Paper
1 May 1991 Image-display optimization using clinical history
Calvin F. Nodine, Inna Brikman, Harold L. Kundel, A. Douglas, Sridhar B. Seshadri, Ronald L. Arenson
Author Affiliations +
Abstract
Modern imaging technology places new perceptual and cognitive demands on skilled interpreters of medical images. As a result, medical users sometimes perceive new display systems as clumsy and unfriendly because they are required to interactively manipulate images in ways that are foreign to them. The primary goal of this research is to transfer some of the burden of image manipulation from the observer to the computer. This will be accomplished by using clinical history prompts to set gray-scale imaging parameters that are most likely to enhance relevant diagnostic information called for by the prompt. The image processing is done in a series of invisible, off-line ''steps'' which normalize the gray-scale range, and display an image that has been tuned by an optimum gray-scale Look Up Table (LUT) derived from clinical-history data. The criteria that we have emphasized in designing the workstation are that it (a) is user friendly, (b) incorporates human-perception principles in the display interface, and (c) utilizes gray-scale transfer functions that improve contrast resolution of prompt-targeted diagnostic information. We will report on an experimental display workstation that links clinical-history prompts to an optimized gray-scale LUT. The clinical histories provide the basis for generating rules that call up a gray-scale transfer function designed to optimally display targeted diagnostic information in the medical image.

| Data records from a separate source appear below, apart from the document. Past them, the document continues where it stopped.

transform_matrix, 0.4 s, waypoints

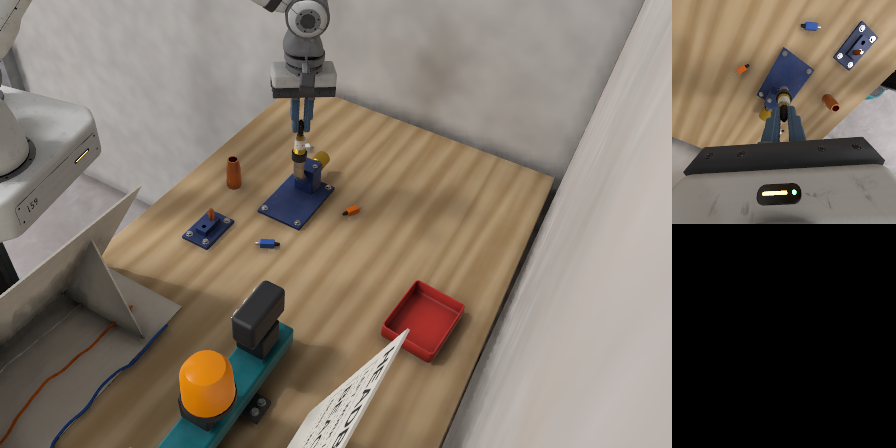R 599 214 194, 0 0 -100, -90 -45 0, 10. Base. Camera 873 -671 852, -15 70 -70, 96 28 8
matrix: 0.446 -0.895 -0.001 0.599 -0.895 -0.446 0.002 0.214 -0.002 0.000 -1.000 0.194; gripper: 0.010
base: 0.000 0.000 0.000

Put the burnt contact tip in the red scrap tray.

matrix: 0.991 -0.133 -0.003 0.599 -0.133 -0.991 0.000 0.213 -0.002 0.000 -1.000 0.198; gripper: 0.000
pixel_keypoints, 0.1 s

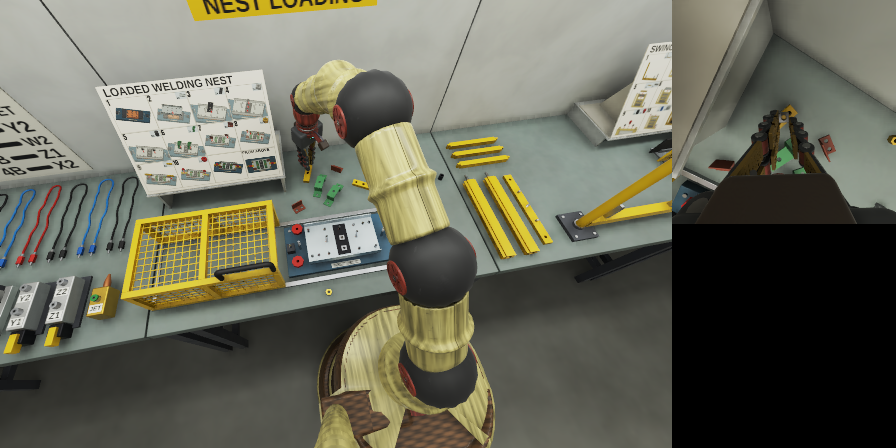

From a perceptual point of view, a workstation that can display optimized images would mean that the initial transformed image not only matches the diagnostic disease category, but also the observer''s perceptual hypothesis so that a global diagnostic interpretation is possible before any fine- tuning of window and level settings. Because the initial perceptual encounter with the image fits observer expectancies, global pattern recognition should be facilitated.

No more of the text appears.